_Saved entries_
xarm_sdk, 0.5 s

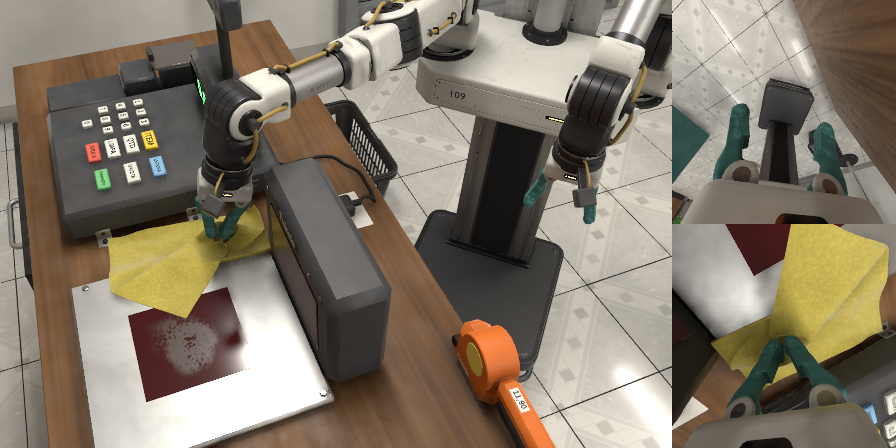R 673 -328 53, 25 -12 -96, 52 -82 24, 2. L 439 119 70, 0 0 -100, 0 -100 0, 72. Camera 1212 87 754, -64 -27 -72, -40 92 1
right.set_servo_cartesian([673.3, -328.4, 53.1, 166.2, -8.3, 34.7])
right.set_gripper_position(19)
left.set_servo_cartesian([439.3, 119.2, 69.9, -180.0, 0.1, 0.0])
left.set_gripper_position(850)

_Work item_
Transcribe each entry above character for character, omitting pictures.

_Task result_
xarm_sdk, 0.5 s

R 673 -328 53, 25 -12 -96, 52 -82 24, 2. L 439 119 70, 0 0 -100, 0 -100 0, 72. Camera 1212 87 754, -64 -27 -72, -40 92 1
right.set_servo_cartesian([673.3, -328.4, 53.1, 166.2, -8.3, 34.7])
right.set_gripper_position(19)
left.set_servo_cartesian([439.3, 119.2, 69.9, -180.0, 0.1, 0.0])
left.set_gripper_position(850)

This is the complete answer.